Arthropods have been accused of transmitting a number of diseases to humans for hundreds of years. Several infectious agents and pathogens have been found to require a hematophagous arthropod as a vector for transmission among the vertebrate hosts. Vector-borne diseases contributed about 17% of total infectious diseases and are transmitted by a large number of arthropod vectors like ticks, flies, mosquitoes, fleas, bugs, etc. Among the arthropod vectors, mosquitoes are the hub for entomological study primarily due to their medical importance as a vector of various disease-causing pathogens. Globally, malaria caused around 229 million cases and more than 4,09,000 fatalities in 2019. The continents of Asia and the Americas were the most affected by chikungunya in 2019, with India having 62,000 cases. According to a literature review, nearly 68,000 clinical cases of JE occur per year around the world, with 13,600 to 20,400 death cases. Mosquito vectors belong to the class of Insecta, family culicidae, order diptera that divided into two sub-families such as anophelinae and culicinae (Anthony, 1985). Due to their high capacity to adapt to a wide variety of environments, they are therefore the most successful organism. Except in permanently frozen regions, they are distributed worldwide. Mosquito larvae can be colonized in a wide range of water sources, from clean water to highly polluted water, in both temporary and permanent water bodies, small to large water reservoirs including in the smallest accumulations like water filled buckets, flower vases, old tyres, etc. To acquire the requisite protein for egg production, the female mosquitoes feed on vertebrate blood and picks up the pathogen that infects other creatures, including human beings. There is an obligatory phase within the insect host inside which pathogens prodigiously multiply and can be introduced into a new host during a later blood meal (Brites, 2013).
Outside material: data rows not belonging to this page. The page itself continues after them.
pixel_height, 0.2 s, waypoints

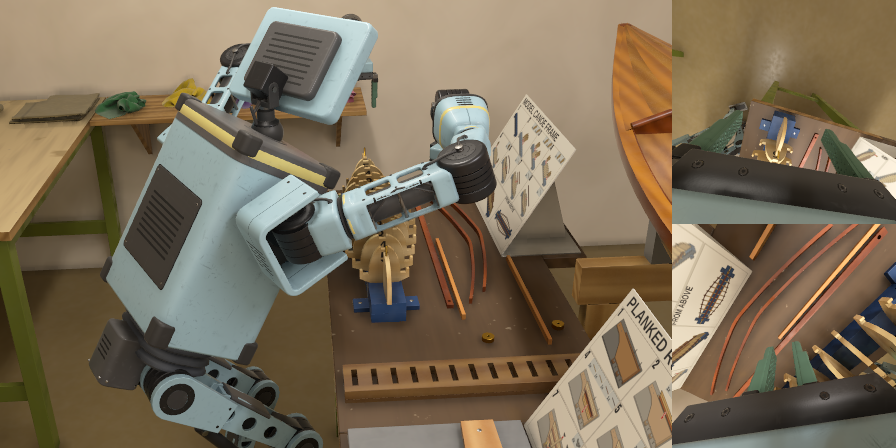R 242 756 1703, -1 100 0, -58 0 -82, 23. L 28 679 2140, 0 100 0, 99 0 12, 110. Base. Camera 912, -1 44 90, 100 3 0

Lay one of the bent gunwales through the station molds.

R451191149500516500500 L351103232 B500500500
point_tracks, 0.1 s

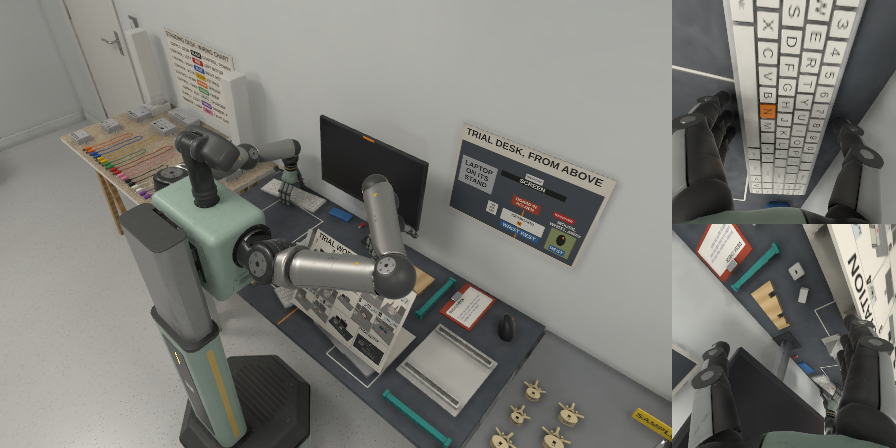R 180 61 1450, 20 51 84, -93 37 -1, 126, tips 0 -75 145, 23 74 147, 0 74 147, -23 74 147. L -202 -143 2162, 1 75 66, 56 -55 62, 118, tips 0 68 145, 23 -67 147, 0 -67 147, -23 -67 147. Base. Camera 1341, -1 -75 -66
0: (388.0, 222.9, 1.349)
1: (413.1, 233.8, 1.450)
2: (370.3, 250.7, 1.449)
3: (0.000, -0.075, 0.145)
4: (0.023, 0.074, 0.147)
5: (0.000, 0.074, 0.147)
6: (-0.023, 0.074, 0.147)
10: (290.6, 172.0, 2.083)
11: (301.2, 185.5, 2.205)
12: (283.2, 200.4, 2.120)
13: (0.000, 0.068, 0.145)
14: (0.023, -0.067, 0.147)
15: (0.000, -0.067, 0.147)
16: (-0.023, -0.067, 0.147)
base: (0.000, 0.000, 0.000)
Disease transmission majorly depends upon the density of the mosquito species and their environment. Hence, surveillance of mosquito populations provides valuable information about the occurrence, diversity, distribution, species composition, richness, and abundance of mosquitoes in a particular area (Carley, 1973). The seasonality, distribution, climatic factors, and anthropogenic activities such as travelling and trading may favor an increase in the risk of pathogenic infection to humans by altering the biology of vectors. Therefore, to deal with such direful diseases, vector management is the most effective preventive technique. In the period of 1940s-50s, the prodigious use of insecticides against mosquito vectors successfully brought numerous significant vector borne diseases under control but subsequently, mosquito vectors established resistance to various classes of insecticides in many countries. Appropriate identification of mosquito species is therefore of great importance for the study of the ecological behavior of a particular mosquito species (Stasiukevich, 2018).

Conclusion

Further, accurate identification is also prerequisite to study medical entomology related to increasing infectious diseases and to examining the faunal diversity and their evolutionary study. When it comes to developing control strategies and surveillance, a thorough understanding of mosquito vectors and their geographic distribution is essential. Therefore, this is high time for a comprehensive surveillance system and vector control strategy to be planned. Although mosquitoes have been more extensively studied than other insects, yet our knowledge about these mosquito vectors is far from complete. During the late twentieth century, the growing interest in very closely related taxonomic units such as species complexes, subspecies or strains and their importance for analyses of vectorial capacity and thus for effective control strategies have intensified.